ただし、権限モデルはツール使用のセキュリティによりサービスを提供しています。
4. プロセス
プロセスの面では、Appsmithはフロントエンドインタラクションと操作的フローにより傾向しています:
- ユーザーがボタンをクリック → クエリまたはスクリプトをトリガー
- イベントに基づくシンプルなロジック制御
完全なビジネスプロセスエンジンを構築しようとはしません。複雑なプロセスは通常、外部システムまたはカスタムコードを通じて実装する必要があります。

5. 拡張性
Appsmithの拡張性は主に開発者の制御可能性に反映されています:
- JavaScriptスクリプトを書ける
- API、データベース、コンポーネントを自由に組み合わせられる
- 技術者にとって非常に柔軟
しかし、この拡張方法はツールレベルのカスタマイズにより適しています。

まとめ
記事の最初の問いに戻りますが、なぜコミュニティではデータ管理ツールへの失望をよく目にするのでしょうか?
この記事を読んで、答えがお分かりいただけたと思います:チームによって「データ管理」の意味は全く異なるのです。
一部のチームが気にしているのは:
- データを安全・安定してAPIとして公開する方法
- データ構造がデータベースと整合性を保っているか
一部のチームが気にしているのは:
- 使える内部システムを素早く構築する方法
- ページと操作を可能な限り早くデリバリーできるか
本記事で議論した内容に基づき、データ管理の観点から数種類の典型的なオープンソースツールを比較した表を作成しました。
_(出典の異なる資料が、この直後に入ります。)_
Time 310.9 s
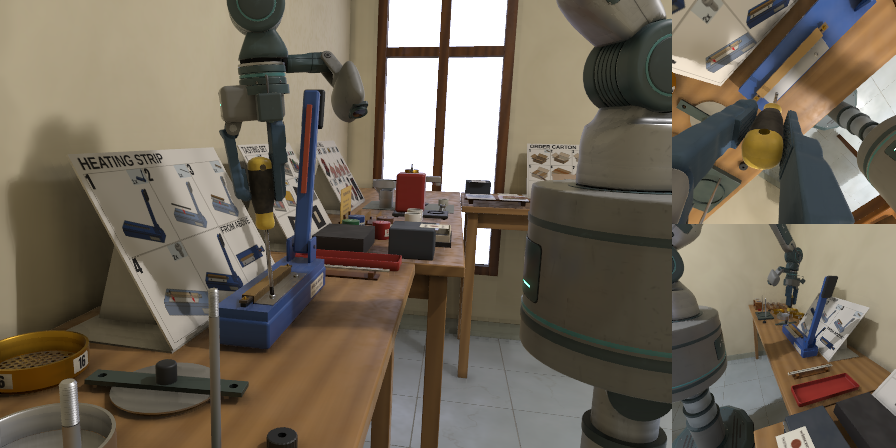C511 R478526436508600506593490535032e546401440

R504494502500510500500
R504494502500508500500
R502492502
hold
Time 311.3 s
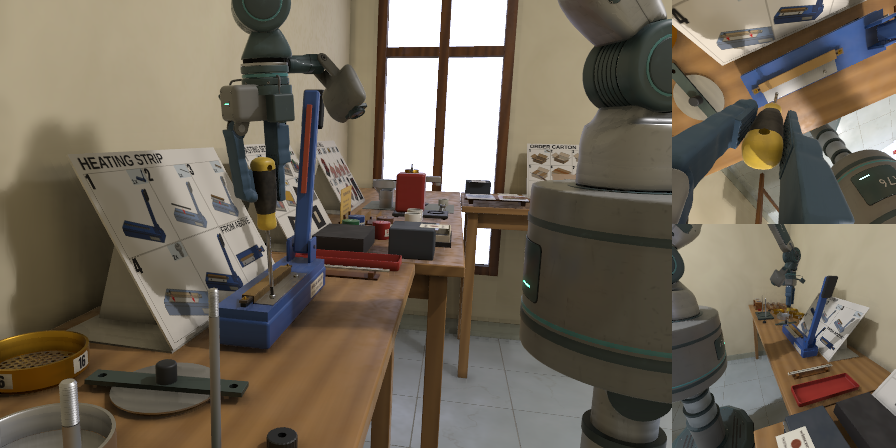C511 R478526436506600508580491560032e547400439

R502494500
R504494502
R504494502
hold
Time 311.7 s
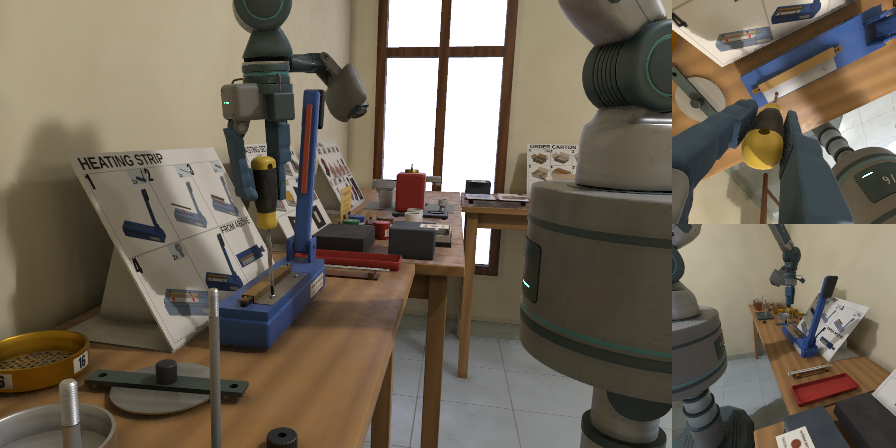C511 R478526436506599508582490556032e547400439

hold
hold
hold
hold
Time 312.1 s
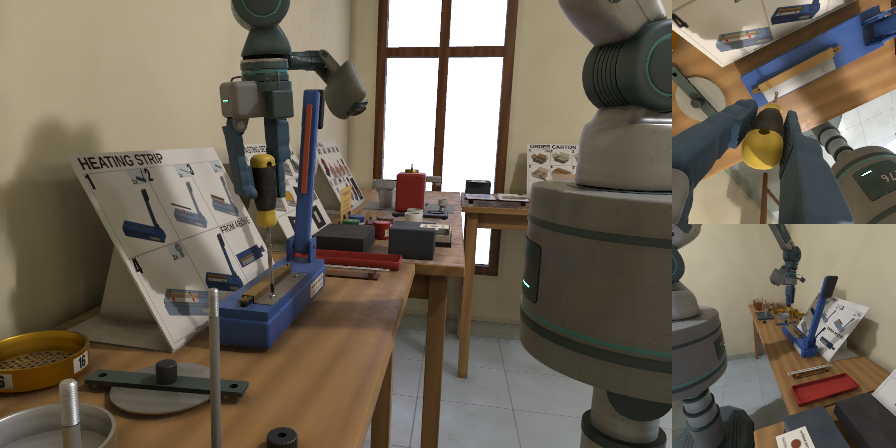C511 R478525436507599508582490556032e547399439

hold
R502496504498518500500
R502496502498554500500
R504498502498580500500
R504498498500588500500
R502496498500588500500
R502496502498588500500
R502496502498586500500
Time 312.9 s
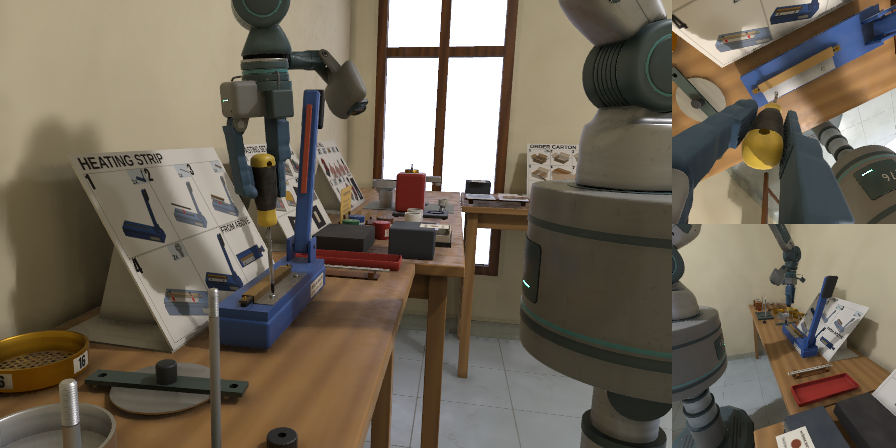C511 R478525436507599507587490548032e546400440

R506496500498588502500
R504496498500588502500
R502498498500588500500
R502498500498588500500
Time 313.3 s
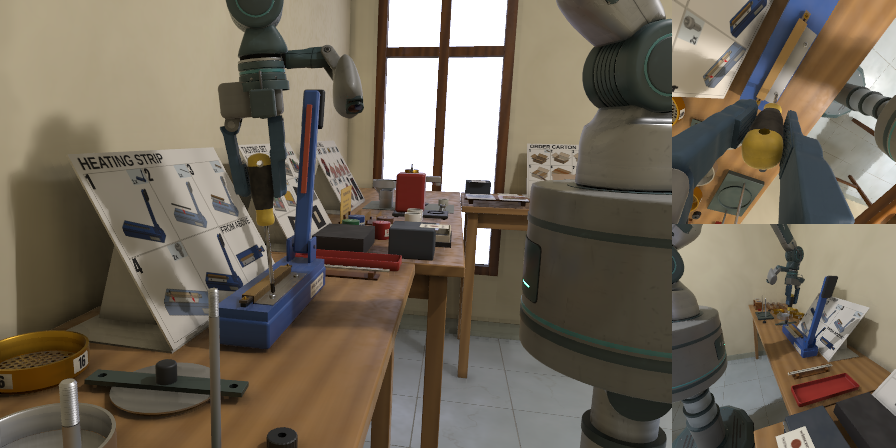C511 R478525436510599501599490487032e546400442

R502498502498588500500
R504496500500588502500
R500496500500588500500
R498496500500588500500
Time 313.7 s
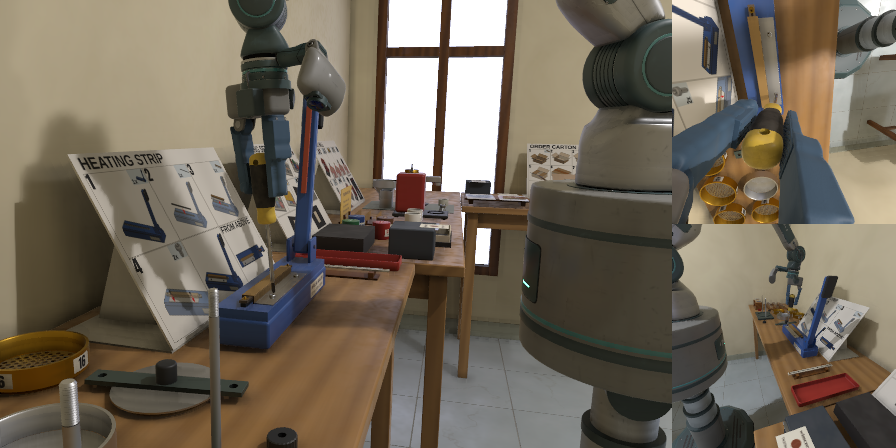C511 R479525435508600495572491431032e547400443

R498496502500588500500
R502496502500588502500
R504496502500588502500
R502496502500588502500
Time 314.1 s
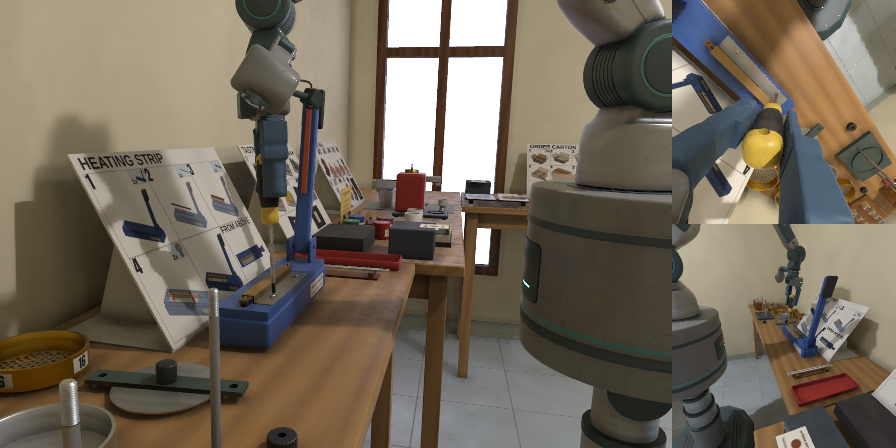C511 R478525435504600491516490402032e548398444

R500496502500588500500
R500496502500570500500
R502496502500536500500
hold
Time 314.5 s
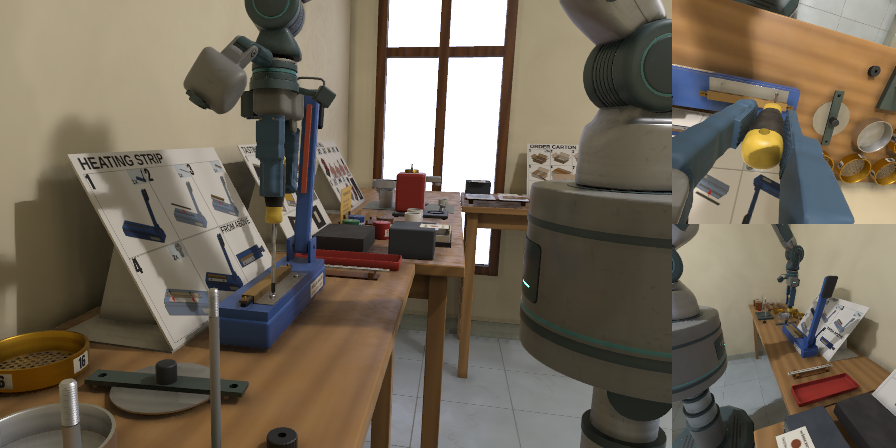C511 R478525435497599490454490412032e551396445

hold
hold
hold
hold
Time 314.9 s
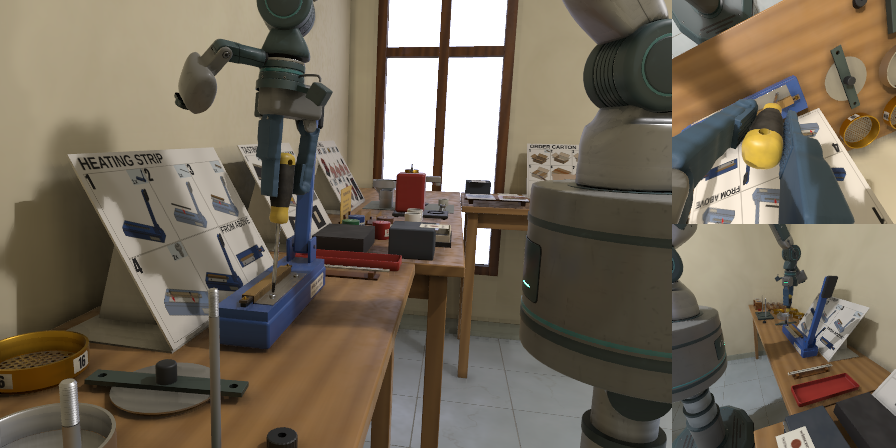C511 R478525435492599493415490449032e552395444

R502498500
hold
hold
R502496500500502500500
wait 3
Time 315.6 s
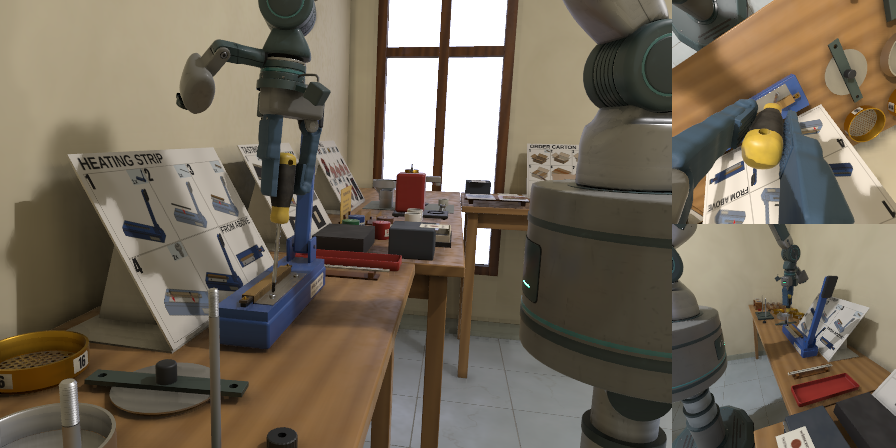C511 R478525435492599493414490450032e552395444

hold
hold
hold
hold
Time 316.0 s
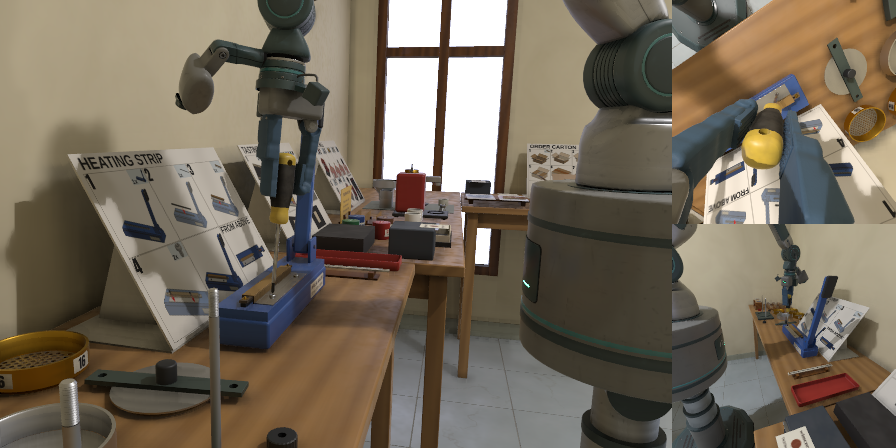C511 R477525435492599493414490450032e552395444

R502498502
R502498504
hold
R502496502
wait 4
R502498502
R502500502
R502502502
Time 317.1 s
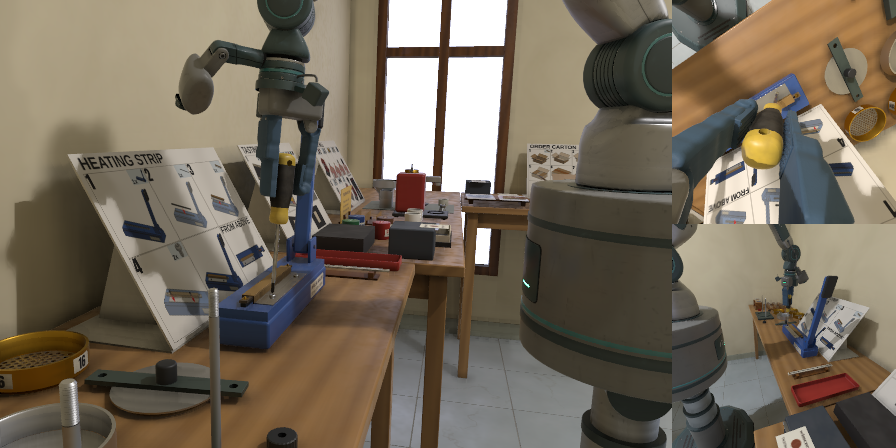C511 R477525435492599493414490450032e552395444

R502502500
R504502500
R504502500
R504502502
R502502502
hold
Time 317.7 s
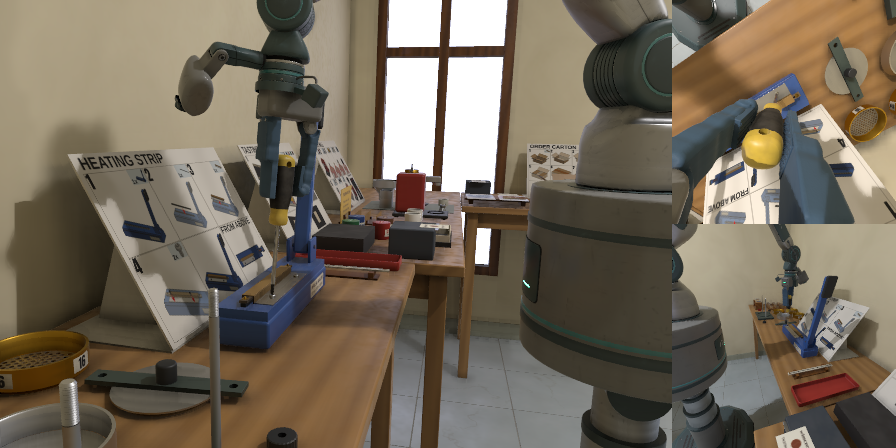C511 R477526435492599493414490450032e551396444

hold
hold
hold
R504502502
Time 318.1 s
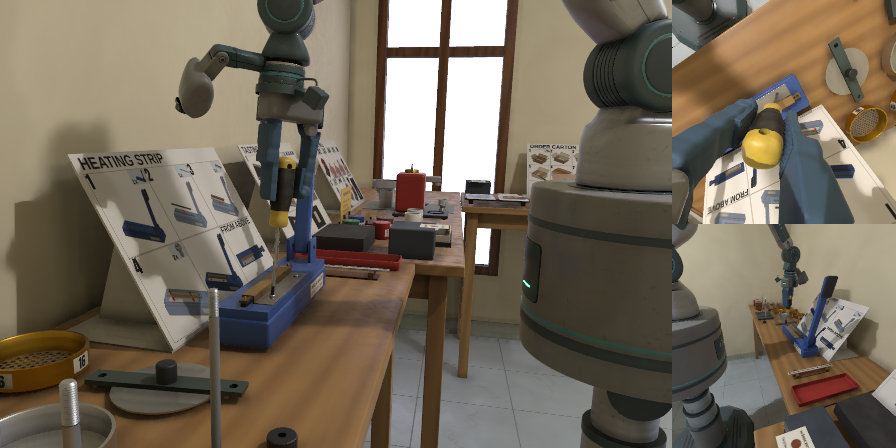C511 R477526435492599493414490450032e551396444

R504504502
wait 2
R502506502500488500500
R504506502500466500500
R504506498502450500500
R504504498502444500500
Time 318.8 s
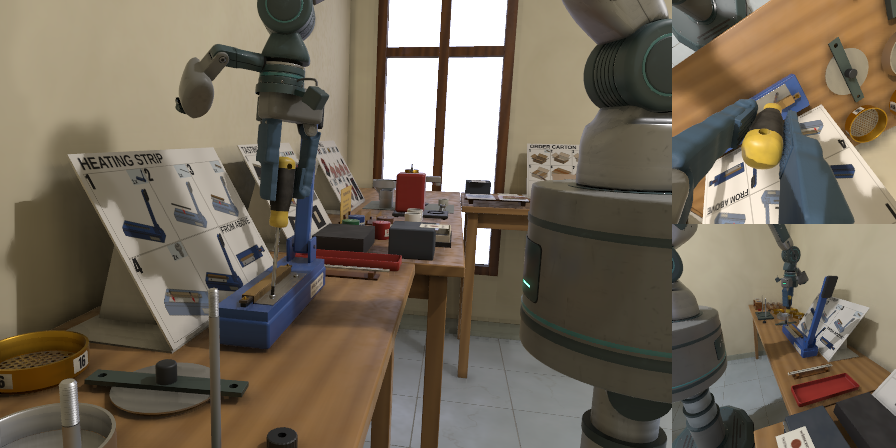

| 比較軸 | NocoBase | Directus | Budibase | Appsmith |
|---|---|---|---|---|
| コアの位置づけ | 本格的な業務システムを構築するための基盤 | データバックエンド/ヘッドレスCMS | 社内向け業務アプリ構築 | 社内オペレーション向けツール |
| データモデリング | システム全体で進化していくデータモデル | データベース中心、スキーマに基づく設計 | アプリ単位のデータ構造 | 外部データソースを前提 |
| リレーション管理 | システム全体に組み込まれた中核機能 | データベースリレーションを直接反映 | 基本的なリレーションのみ対応 | クエリやスクリプトで制御 |
| 権限モデル | 業務ルールに沿ったきめ細かな権限制御 | セキュアなデータアクセス重視 | アプリ層でのロールベース権限 | ページ単位/アプリ単位の権限管理 |
| プロセス機能 | ワークフローや承認機能を標準搭載 | イベント・フロー駆動型 | 軽量な自動化機能 | フロントエンド中心の操作フロー |
| 拡張アプローチ | プラグインによるシステムレベルの拡張 | バックエンド拡張やフック | コンポーネントと外部連携 | スクリプトやAPIを組み合わせて構成 |
ぜひ体験・試用してみてください。あなたに最適なデータ管理ツールが見つかることを願っています。